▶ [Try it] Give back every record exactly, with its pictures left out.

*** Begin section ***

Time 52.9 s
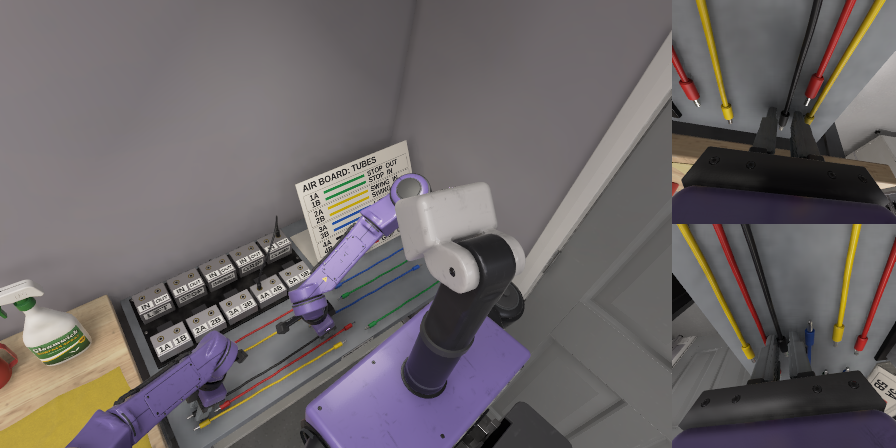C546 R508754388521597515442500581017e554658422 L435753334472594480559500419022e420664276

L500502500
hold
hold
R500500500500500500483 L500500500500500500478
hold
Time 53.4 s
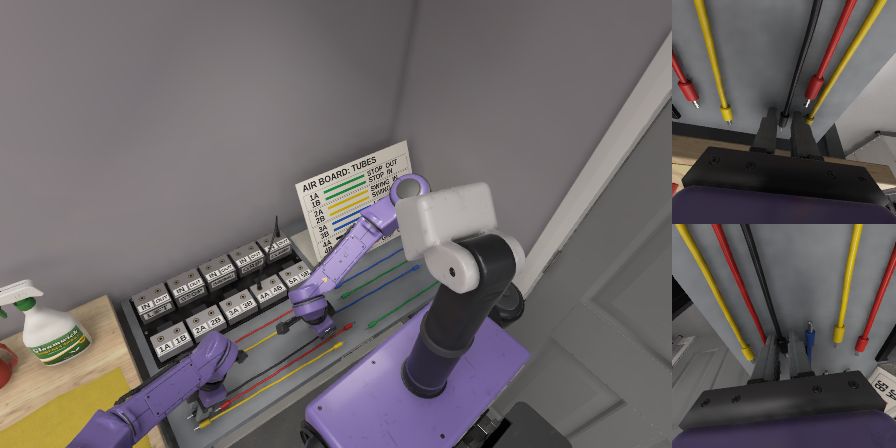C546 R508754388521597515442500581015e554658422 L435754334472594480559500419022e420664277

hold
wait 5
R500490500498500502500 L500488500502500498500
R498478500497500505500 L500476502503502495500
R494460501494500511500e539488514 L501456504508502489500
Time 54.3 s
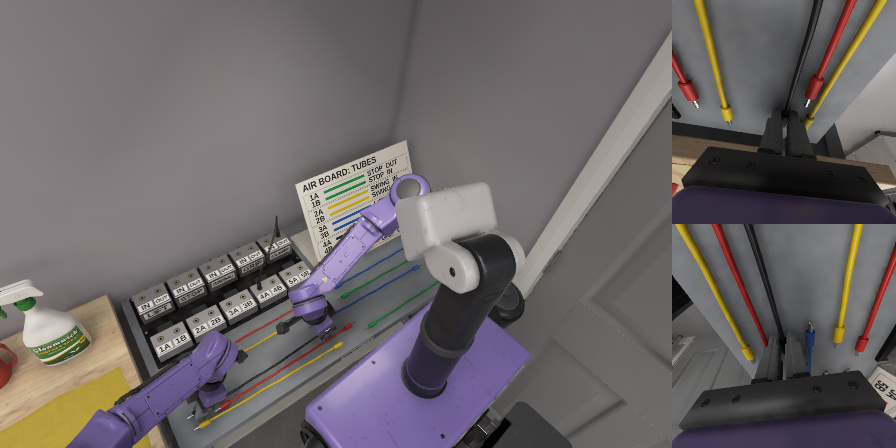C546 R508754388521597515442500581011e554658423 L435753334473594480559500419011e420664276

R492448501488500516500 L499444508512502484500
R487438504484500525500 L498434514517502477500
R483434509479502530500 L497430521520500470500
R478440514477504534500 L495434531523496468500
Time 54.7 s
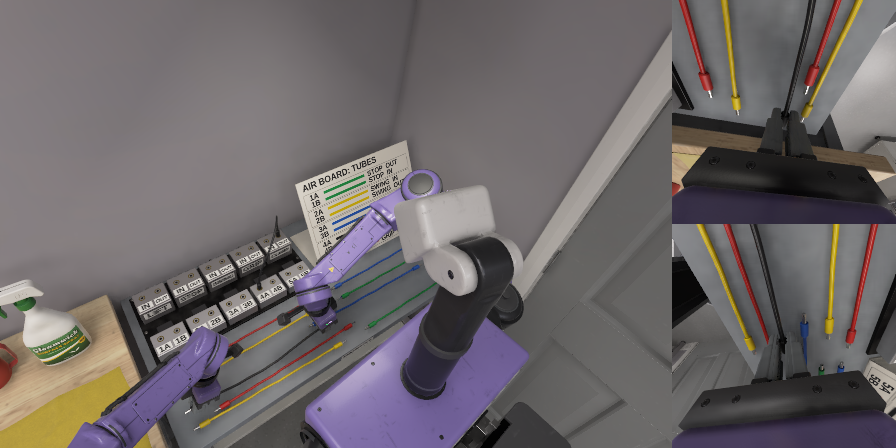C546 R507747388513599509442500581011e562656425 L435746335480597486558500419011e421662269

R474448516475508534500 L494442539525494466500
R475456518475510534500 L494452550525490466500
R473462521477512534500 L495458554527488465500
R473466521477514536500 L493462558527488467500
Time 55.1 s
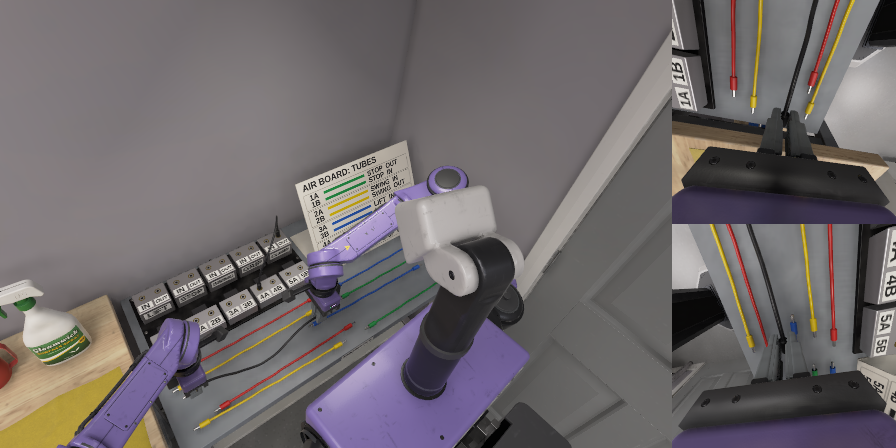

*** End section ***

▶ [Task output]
Time 52.9 s
C546 R508754388521597515442500581017e554658422 L435753334472594480559500419022e420664276

L500502500
hold
hold
R500500500500500500483 L500500500500500500478
hold
Time 53.4 s
C546 R508754388521597515442500581015e554658422 L435754334472594480559500419022e420664277

hold
wait 5
R500490500498500502500 L500488500502500498500
R498478500497500505500 L500476502503502495500
R494460501494500511500e539488514 L501456504508502489500
Time 54.3 s
C546 R508754388521597515442500581011e554658423 L435753334473594480559500419011e420664276

R492448501488500516500 L499444508512502484500
R487438504484500525500 L498434514517502477500
R483434509479502530500 L497430521520500470500
R478440514477504534500 L495434531523496468500
Time 54.7 s
C546 R507747388513599509442500581011e562656425 L435746335480597486558500419011e421662269

R474448516475508534500 L494442539525494466500
R475456518475510534500 L494452550525490466500
R473462521477512534500 L495458554527488465500
R473466521477514536500 L493462558527488467500
Time 55.1 s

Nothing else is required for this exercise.